- In its annual release on union membership, the U.S. Bureau of Labor Statistics reported that the number of wage and salary construction workers with union membership declined from a little more than 1 million in 2019 to 993,000 in 2020, but the percentage increased slightly from 12.6% to 12.7%. The number of those represented by unions, including those under project labor agreements, was about 1.1 million in 2019 (13.6% of total workers) but decreased to just over 1 million in 2020.
- As part of the report, the BLS also published data on union and nonunion construction wages and their year-over-year changes (see table below). Nonunion median weekly wages in 2019 were $868, almost 29% less than than the average union and union-affiliated wage but increased to $920 in 2020, almost 28% of their union and union-affiliated counterparts.
- Overall, there were fewer total wage and salary union members nationwide in 2020 when compared to 2019 — a decline of 2.2% to 14.3 million — but because of disproportionately larger coronavirus-related layoffs among nonunion workers, the percentage of workers in unions increased slightly by 0.5% to 10.8%. Self-employed workers were excluded from the report.
Union membership in all industries has decreased during the past decade from highs of 14.9% of workers in 2011 to 14.1% for union membership in 2013. However, that could change if President Joe Biden's administration follows through on its promise to create union jobs as part of a proposed $2 trillion infrastructure and energy plan.
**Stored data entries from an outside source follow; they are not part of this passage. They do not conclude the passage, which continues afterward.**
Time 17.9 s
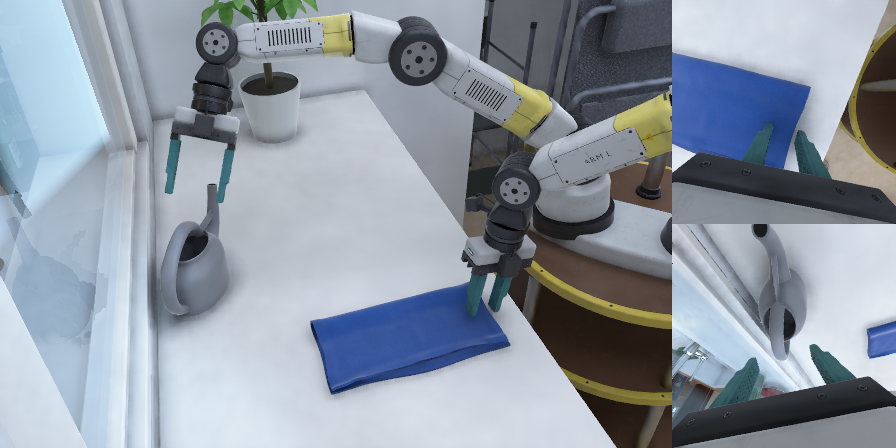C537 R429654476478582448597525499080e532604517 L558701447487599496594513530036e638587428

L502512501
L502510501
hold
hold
In addition, while he has not yet been confirmed, Biden has nominated Marty Walsh, former construction union leader and current mayor of Boston, for the position of Labor Secretary.
|Type of worker||2019 weekly salary||2020 weekly salary|
|Covered by a union contract||$1,240||$1,234|
Bolstering the BLS's findings on nonunion wages versus those with union membership or affiliation, at least in the Chicago metro area, was a January report from the Illinois Economic Policy Institute and the Project for Middle Class Renewal at the University of Illinois at Urbana-Champaign. Collective bargaining agreements, according to the group, were instrumental in securing a typical union journeyworker wages commensurate with those of urban Illinois workers with bachelor's degrees, about $77,300.
The authors of the report also found that the $7.5 billion in wages as a result of CBAs contributed significantly to the local economy, about $2.2 billion in total activity. The study also found that the workers covered by CBAs enjoyed an 11% increase in wages, outpacing the 6% rate of inflation.